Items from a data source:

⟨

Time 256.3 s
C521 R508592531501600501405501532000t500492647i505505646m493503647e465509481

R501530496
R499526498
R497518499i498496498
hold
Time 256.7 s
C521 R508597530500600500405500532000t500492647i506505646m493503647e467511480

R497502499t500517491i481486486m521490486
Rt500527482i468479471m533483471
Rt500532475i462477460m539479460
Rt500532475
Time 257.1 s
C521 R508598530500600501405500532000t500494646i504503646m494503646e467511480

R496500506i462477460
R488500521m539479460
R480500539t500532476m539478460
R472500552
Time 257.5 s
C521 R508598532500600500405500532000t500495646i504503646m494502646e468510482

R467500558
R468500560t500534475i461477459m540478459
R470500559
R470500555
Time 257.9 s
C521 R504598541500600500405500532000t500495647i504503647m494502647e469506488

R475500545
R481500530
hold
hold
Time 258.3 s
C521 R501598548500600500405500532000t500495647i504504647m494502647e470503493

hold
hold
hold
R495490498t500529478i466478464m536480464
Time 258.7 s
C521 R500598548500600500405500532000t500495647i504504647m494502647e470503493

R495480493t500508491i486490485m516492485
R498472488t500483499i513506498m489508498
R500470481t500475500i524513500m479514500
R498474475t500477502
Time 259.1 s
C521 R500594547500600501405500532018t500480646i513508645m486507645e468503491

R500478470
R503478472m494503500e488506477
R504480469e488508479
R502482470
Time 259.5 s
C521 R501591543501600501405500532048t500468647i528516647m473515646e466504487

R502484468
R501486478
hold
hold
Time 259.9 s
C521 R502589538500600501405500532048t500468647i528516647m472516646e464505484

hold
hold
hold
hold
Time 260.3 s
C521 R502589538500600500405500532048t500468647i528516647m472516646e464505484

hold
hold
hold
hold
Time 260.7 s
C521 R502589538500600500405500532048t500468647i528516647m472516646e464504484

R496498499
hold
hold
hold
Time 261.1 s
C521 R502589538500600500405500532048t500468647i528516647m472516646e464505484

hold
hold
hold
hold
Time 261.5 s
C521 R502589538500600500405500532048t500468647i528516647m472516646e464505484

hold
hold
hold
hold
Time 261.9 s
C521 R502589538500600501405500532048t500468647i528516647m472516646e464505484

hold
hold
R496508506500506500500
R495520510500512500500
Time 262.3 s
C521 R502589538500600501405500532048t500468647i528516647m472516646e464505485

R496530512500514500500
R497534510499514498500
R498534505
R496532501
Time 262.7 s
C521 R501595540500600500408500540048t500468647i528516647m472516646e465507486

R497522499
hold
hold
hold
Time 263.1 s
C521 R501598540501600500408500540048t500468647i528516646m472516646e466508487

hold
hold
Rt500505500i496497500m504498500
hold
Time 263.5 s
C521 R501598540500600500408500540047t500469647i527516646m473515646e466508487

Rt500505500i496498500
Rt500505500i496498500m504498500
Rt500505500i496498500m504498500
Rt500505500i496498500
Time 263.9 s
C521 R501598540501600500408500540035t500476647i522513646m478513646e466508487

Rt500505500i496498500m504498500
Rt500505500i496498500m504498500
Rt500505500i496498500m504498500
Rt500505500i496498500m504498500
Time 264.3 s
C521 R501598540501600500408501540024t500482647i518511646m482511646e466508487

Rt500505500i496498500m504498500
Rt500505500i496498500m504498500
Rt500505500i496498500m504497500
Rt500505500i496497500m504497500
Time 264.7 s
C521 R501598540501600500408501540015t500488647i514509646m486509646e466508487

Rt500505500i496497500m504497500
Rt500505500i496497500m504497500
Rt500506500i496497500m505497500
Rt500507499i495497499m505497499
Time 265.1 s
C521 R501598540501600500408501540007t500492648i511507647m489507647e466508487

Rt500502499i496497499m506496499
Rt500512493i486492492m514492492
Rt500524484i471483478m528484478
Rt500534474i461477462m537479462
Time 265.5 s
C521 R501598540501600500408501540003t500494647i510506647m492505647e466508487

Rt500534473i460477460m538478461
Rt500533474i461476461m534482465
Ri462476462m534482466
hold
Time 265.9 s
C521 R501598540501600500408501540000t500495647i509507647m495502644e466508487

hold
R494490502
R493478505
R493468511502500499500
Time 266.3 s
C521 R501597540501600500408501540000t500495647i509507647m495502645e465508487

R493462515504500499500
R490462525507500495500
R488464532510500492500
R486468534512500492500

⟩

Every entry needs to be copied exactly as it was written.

Time 256.3 s
C521 R508592531501600501405501532000t500492647i505505646m493503647e465509481

R501530496
R499526498
R497518499i498496498
hold
Time 256.7 s
C521 R508597530500600500405500532000t500492647i506505646m493503647e467511480

R497502499t500517491i481486486m521490486
Rt500527482i468479471m533483471
Rt500532475i462477460m539479460
Rt500532475
Time 257.1 s
C521 R508598530500600501405500532000t500494646i504503646m494503646e467511480

R496500506i462477460
R488500521m539479460
R480500539t500532476m539478460
R472500552
Time 257.5 s
C521 R508598532500600500405500532000t500495646i504503646m494502646e468510482

R467500558
R468500560t500534475i461477459m540478459
R470500559
R470500555
Time 257.9 s
C521 R504598541500600500405500532000t500495647i504503647m494502647e469506488

R475500545
R481500530
hold
hold
Time 258.3 s
C521 R501598548500600500405500532000t500495647i504504647m494502647e470503493

hold
hold
hold
R495490498t500529478i466478464m536480464
Time 258.7 s
C521 R500598548500600500405500532000t500495647i504504647m494502647e470503493

R495480493t500508491i486490485m516492485
R498472488t500483499i513506498m489508498
R500470481t500475500i524513500m479514500
R498474475t500477502
Time 259.1 s
C521 R500594547500600501405500532018t500480646i513508645m486507645e468503491

R500478470
R503478472m494503500e488506477
R504480469e488508479
R502482470
Time 259.5 s
C521 R501591543501600501405500532048t500468647i528516647m473515646e466504487

R502484468
R501486478
hold
hold
Time 259.9 s
C521 R502589538500600501405500532048t500468647i528516647m472516646e464505484

hold
hold
hold
hold
Time 260.3 s
C521 R502589538500600500405500532048t500468647i528516647m472516646e464505484

hold
hold
hold
hold
Time 260.7 s
C521 R502589538500600500405500532048t500468647i528516647m472516646e464504484

R496498499
hold
hold
hold
Time 261.1 s
C521 R502589538500600500405500532048t500468647i528516647m472516646e464505484

hold
hold
hold
hold
Time 261.5 s
C521 R502589538500600500405500532048t500468647i528516647m472516646e464505484

hold
hold
hold
hold
Time 261.9 s
C521 R502589538500600501405500532048t500468647i528516647m472516646e464505484

hold
hold
R496508506500506500500
R495520510500512500500
Time 262.3 s
C521 R502589538500600501405500532048t500468647i528516647m472516646e464505485

R496530512500514500500
R497534510499514498500
R498534505
R496532501
Time 262.7 s
C521 R501595540500600500408500540048t500468647i528516647m472516646e465507486

R497522499
hold
hold
hold
Time 263.1 s
C521 R501598540501600500408500540048t500468647i528516646m472516646e466508487

hold
hold
Rt500505500i496497500m504498500
hold
Time 263.5 s
C521 R501598540500600500408500540047t500469647i527516646m473515646e466508487

Rt500505500i496498500
Rt500505500i496498500m504498500
Rt500505500i496498500m504498500
Rt500505500i496498500
Time 263.9 s
C521 R501598540501600500408500540035t500476647i522513646m478513646e466508487

Rt500505500i496498500m504498500
Rt500505500i496498500m504498500
Rt500505500i496498500m504498500
Rt500505500i496498500m504498500
Time 264.3 s
C521 R501598540501600500408501540024t500482647i518511646m482511646e466508487

Rt500505500i496498500m504498500
Rt500505500i496498500m504498500
Rt500505500i496498500m504497500
Rt500505500i496497500m504497500
Time 264.7 s
C521 R501598540501600500408501540015t500488647i514509646m486509646e466508487

Rt500505500i496497500m504497500
Rt500505500i496497500m504497500
Rt500506500i496497500m505497500
Rt500507499i495497499m505497499
Time 265.1 s
C521 R501598540501600500408501540007t500492648i511507647m489507647e466508487

Rt500502499i496497499m506496499
Rt500512493i486492492m514492492
Rt500524484i471483478m528484478
Rt500534474i461477462m537479462
Time 265.5 s
C521 R501598540501600500408501540003t500494647i510506647m492505647e466508487

Rt500534473i460477460m538478461
Rt500533474i461476461m534482465
Ri462476462m534482466
hold
Time 265.9 s
C521 R501598540501600500408501540000t500495647i509507647m495502644e466508487

hold
R494490502
R493478505
R493468511502500499500
Time 266.3 s
C521 R501597540501600500408501540000t500495647i509507647m495502645e465508487

R493462515504500499500
R490462525507500495500
R488464532510500492500
R486468534512500492500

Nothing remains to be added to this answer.